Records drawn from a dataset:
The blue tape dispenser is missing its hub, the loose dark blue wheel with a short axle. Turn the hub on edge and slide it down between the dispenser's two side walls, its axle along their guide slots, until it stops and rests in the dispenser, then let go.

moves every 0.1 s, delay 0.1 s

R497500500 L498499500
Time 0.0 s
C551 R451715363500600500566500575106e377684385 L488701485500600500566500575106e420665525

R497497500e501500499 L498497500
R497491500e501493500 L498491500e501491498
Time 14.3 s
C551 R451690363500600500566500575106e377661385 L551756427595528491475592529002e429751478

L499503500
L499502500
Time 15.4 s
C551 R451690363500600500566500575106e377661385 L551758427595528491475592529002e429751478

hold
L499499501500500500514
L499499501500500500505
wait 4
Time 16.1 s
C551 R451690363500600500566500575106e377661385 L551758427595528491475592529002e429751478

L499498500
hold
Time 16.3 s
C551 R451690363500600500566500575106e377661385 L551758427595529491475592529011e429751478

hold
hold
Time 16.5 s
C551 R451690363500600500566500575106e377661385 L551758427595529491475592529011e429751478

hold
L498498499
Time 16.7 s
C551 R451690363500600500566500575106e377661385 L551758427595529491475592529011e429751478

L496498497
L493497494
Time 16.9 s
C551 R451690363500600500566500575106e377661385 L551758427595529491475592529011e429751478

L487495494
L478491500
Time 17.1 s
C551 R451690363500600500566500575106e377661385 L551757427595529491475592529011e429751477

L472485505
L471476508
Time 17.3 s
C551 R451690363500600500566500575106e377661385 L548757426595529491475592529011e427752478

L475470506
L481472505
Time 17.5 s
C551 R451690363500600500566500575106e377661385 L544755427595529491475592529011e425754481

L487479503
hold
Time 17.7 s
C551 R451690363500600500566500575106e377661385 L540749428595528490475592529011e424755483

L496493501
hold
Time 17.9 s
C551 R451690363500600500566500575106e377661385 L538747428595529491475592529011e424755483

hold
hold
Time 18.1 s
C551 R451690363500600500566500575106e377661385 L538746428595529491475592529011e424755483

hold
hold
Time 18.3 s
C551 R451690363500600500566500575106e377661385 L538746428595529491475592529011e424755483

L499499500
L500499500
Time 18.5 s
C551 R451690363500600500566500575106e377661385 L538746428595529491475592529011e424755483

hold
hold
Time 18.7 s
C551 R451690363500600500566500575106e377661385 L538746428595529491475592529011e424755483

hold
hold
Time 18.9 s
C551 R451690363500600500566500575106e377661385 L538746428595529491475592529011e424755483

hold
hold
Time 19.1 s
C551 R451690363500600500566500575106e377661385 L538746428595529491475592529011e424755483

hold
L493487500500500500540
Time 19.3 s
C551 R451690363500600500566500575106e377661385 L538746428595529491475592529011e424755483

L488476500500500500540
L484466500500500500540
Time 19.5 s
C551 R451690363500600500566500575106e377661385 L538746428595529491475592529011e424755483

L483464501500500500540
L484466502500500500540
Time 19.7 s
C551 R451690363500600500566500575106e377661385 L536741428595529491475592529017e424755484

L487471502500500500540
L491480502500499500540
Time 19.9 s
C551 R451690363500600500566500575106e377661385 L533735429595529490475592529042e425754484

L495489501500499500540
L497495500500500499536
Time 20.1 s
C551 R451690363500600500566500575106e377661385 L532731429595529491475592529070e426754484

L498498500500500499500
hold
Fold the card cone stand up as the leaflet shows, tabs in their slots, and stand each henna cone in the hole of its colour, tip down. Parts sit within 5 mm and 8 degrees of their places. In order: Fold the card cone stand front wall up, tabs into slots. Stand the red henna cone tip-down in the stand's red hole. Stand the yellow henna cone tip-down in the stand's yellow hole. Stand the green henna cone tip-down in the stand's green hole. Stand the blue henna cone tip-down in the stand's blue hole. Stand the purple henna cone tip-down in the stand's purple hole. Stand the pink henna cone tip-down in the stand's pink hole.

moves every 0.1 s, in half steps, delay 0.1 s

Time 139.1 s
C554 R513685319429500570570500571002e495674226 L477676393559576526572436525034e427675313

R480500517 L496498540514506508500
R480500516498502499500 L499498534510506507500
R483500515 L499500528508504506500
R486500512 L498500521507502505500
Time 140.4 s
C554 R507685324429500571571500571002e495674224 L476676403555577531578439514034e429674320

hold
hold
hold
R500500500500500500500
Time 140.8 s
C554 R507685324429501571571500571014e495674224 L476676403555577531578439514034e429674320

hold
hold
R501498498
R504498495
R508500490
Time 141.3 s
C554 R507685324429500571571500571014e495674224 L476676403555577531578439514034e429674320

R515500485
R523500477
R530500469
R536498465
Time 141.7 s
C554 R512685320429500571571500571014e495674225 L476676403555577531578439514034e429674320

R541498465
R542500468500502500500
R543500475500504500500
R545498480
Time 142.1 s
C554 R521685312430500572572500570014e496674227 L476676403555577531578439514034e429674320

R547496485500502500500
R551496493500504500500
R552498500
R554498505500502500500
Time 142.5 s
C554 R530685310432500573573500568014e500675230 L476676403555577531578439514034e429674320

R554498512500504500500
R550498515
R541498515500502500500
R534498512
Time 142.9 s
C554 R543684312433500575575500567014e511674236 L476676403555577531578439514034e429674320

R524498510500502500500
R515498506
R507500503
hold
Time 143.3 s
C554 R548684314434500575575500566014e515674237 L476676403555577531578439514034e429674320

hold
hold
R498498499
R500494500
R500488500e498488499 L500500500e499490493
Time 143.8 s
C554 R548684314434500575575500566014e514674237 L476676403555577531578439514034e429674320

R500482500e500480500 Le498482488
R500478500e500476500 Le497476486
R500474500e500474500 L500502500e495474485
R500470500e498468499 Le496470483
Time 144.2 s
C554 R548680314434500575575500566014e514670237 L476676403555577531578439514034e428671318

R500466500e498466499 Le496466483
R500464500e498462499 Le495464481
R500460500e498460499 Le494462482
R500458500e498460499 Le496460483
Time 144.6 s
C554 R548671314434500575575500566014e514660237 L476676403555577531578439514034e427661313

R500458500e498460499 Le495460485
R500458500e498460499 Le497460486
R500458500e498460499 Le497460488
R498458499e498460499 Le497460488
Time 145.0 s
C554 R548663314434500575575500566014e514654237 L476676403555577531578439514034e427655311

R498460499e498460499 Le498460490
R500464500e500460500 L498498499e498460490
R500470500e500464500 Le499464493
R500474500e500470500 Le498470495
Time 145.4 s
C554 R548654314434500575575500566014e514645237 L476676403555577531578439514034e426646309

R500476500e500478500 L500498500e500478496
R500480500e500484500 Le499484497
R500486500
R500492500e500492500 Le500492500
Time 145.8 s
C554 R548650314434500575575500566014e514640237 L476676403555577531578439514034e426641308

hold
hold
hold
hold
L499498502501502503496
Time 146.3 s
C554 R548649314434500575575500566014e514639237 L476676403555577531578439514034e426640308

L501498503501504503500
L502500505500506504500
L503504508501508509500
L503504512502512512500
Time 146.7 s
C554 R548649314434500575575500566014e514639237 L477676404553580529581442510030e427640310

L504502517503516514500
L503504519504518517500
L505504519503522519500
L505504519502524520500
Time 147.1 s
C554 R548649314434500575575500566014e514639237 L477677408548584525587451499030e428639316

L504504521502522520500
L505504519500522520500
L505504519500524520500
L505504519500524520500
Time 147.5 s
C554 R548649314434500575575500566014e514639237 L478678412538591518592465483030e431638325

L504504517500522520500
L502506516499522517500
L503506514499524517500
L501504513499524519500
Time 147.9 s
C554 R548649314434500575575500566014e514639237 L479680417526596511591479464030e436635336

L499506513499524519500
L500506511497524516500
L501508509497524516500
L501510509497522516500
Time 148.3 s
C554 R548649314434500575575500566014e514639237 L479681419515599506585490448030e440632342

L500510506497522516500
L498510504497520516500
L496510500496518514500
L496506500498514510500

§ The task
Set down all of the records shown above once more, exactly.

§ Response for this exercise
The blue tape dispenser is missing its hub, the loose dark blue wheel with a short axle. Turn the hub on edge and slide it down between the dispenser's two side walls, its axle along their guide slots, until it stops and rests in the dispenser, then let go.

moves every 0.1 s, delay 0.1 s

R497500500 L498499500
Time 0.0 s
C551 R451715363500600500566500575106e377684385 L488701485500600500566500575106e420665525

R497497500e501500499 L498497500
R497491500e501493500 L498491500e501491498
Time 14.3 s
C551 R451690363500600500566500575106e377661385 L551756427595528491475592529002e429751478

L499503500
L499502500
Time 15.4 s
C551 R451690363500600500566500575106e377661385 L551758427595528491475592529002e429751478

hold
L499499501500500500514
L499499501500500500505
wait 4
Time 16.1 s
C551 R451690363500600500566500575106e377661385 L551758427595528491475592529002e429751478

L499498500
hold
Time 16.3 s
C551 R451690363500600500566500575106e377661385 L551758427595529491475592529011e429751478

hold
hold
Time 16.5 s
C551 R451690363500600500566500575106e377661385 L551758427595529491475592529011e429751478

hold
L498498499
Time 16.7 s
C551 R451690363500600500566500575106e377661385 L551758427595529491475592529011e429751478

L496498497
L493497494
Time 16.9 s
C551 R451690363500600500566500575106e377661385 L551758427595529491475592529011e429751478

L487495494
L478491500
Time 17.1 s
C551 R451690363500600500566500575106e377661385 L551757427595529491475592529011e429751477

L472485505
L471476508
Time 17.3 s
C551 R451690363500600500566500575106e377661385 L548757426595529491475592529011e427752478

L475470506
L481472505
Time 17.5 s
C551 R451690363500600500566500575106e377661385 L544755427595529491475592529011e425754481

L487479503
hold
Time 17.7 s
C551 R451690363500600500566500575106e377661385 L540749428595528490475592529011e424755483

L496493501
hold
Time 17.9 s
C551 R451690363500600500566500575106e377661385 L538747428595529491475592529011e424755483

hold
hold
Time 18.1 s
C551 R451690363500600500566500575106e377661385 L538746428595529491475592529011e424755483

hold
hold
Time 18.3 s
C551 R451690363500600500566500575106e377661385 L538746428595529491475592529011e424755483

L499499500
L500499500
Time 18.5 s
C551 R451690363500600500566500575106e377661385 L538746428595529491475592529011e424755483

hold
hold
Time 18.7 s
C551 R451690363500600500566500575106e377661385 L538746428595529491475592529011e424755483

hold
hold
Time 18.9 s
C551 R451690363500600500566500575106e377661385 L538746428595529491475592529011e424755483

hold
hold
Time 19.1 s
C551 R451690363500600500566500575106e377661385 L538746428595529491475592529011e424755483

hold
L493487500500500500540
Time 19.3 s
C551 R451690363500600500566500575106e377661385 L538746428595529491475592529011e424755483

L488476500500500500540
L484466500500500500540
Time 19.5 s
C551 R451690363500600500566500575106e377661385 L538746428595529491475592529011e424755483

L483464501500500500540
L484466502500500500540
Time 19.7 s
C551 R451690363500600500566500575106e377661385 L536741428595529491475592529017e424755484

L487471502500500500540
L491480502500499500540
Time 19.9 s
C551 R451690363500600500566500575106e377661385 L533735429595529490475592529042e425754484

L495489501500499500540
L497495500500500499536
Time 20.1 s
C551 R451690363500600500566500575106e377661385 L532731429595529491475592529070e426754484

L498498500500500499500
hold
Fold the card cone stand up as the leaflet shows, tabs in their slots, and stand each henna cone in the hole of its colour, tip down. Parts sit within 5 mm and 8 degrees of their places. In order: Fold the card cone stand front wall up, tabs into slots. Stand the red henna cone tip-down in the stand's red hole. Stand the yellow henna cone tip-down in the stand's yellow hole. Stand the green henna cone tip-down in the stand's green hole. Stand the blue henna cone tip-down in the stand's blue hole. Stand the purple henna cone tip-down in the stand's purple hole. Stand the pink henna cone tip-down in the stand's pink hole.

moves every 0.1 s, in half steps, delay 0.1 s

Time 139.1 s
C554 R513685319429500570570500571002e495674226 L477676393559576526572436525034e427675313

R480500517 L496498540514506508500
R480500516498502499500 L499498534510506507500
R483500515 L499500528508504506500
R486500512 L498500521507502505500
Time 140.4 s
C554 R507685324429500571571500571002e495674224 L476676403555577531578439514034e429674320

hold
hold
hold
R500500500500500500500
Time 140.8 s
C554 R507685324429501571571500571014e495674224 L476676403555577531578439514034e429674320

hold
hold
R501498498
R504498495
R508500490
Time 141.3 s
C554 R507685324429500571571500571014e495674224 L476676403555577531578439514034e429674320

R515500485
R523500477
R530500469
R536498465
Time 141.7 s
C554 R512685320429500571571500571014e495674225 L476676403555577531578439514034e429674320

R541498465
R542500468500502500500
R543500475500504500500
R545498480
Time 142.1 s
C554 R521685312430500572572500570014e496674227 L476676403555577531578439514034e429674320

R547496485500502500500
R551496493500504500500
R552498500
R554498505500502500500
Time 142.5 s
C554 R530685310432500573573500568014e500675230 L476676403555577531578439514034e429674320

R554498512500504500500
R550498515
R541498515500502500500
R534498512
Time 142.9 s
C554 R543684312433500575575500567014e511674236 L476676403555577531578439514034e429674320

R524498510500502500500
R515498506
R507500503
hold
Time 143.3 s
C554 R548684314434500575575500566014e515674237 L476676403555577531578439514034e429674320

hold
hold
R498498499
R500494500
R500488500e498488499 L500500500e499490493
Time 143.8 s
C554 R548684314434500575575500566014e514674237 L476676403555577531578439514034e429674320

R500482500e500480500 Le498482488
R500478500e500476500 Le497476486
R500474500e500474500 L500502500e495474485
R500470500e498468499 Le496470483
Time 144.2 s
C554 R548680314434500575575500566014e514670237 L476676403555577531578439514034e428671318

R500466500e498466499 Le496466483
R500464500e498462499 Le495464481
R500460500e498460499 Le494462482
R500458500e498460499 Le496460483
Time 144.6 s
C554 R548671314434500575575500566014e514660237 L476676403555577531578439514034e427661313

R500458500e498460499 Le495460485
R500458500e498460499 Le497460486
R500458500e498460499 Le497460488
R498458499e498460499 Le497460488
Time 145.0 s
C554 R548663314434500575575500566014e514654237 L476676403555577531578439514034e427655311

R498460499e498460499 Le498460490
R500464500e500460500 L498498499e498460490
R500470500e500464500 Le499464493
R500474500e500470500 Le498470495
Time 145.4 s
C554 R548654314434500575575500566014e514645237 L476676403555577531578439514034e426646309

R500476500e500478500 L500498500e500478496
R500480500e500484500 Le499484497
R500486500
R500492500e500492500 Le500492500
Time 145.8 s
C554 R548650314434500575575500566014e514640237 L476676403555577531578439514034e426641308

hold
hold
hold
hold
L499498502501502503496
Time 146.3 s
C554 R548649314434500575575500566014e514639237 L476676403555577531578439514034e426640308

L501498503501504503500
L502500505500506504500
L503504508501508509500
L503504512502512512500
Time 146.7 s
C554 R548649314434500575575500566014e514639237 L477676404553580529581442510030e427640310

L504502517503516514500
L503504519504518517500
L505504519503522519500
L505504519502524520500
Time 147.1 s
C554 R548649314434500575575500566014e514639237 L477677408548584525587451499030e428639316

L504504521502522520500
L505504519500522520500
L505504519500524520500
L505504519500524520500
Time 147.5 s
C554 R548649314434500575575500566014e514639237 L478678412538591518592465483030e431638325

L504504517500522520500
L502506516499522517500
L503506514499524517500
L501504513499524519500
Time 147.9 s
C554 R548649314434500575575500566014e514639237 L479680417526596511591479464030e436635336

L499506513499524519500
L500506511497524516500
L501508509497524516500
L501510509497522516500
Time 148.3 s
C554 R548649314434500575575500566014e514639237 L479681419515599506585490448030e440632342

L500510506497522516500
L498510504497520516500
L496510500496518514500
L496506500498514510500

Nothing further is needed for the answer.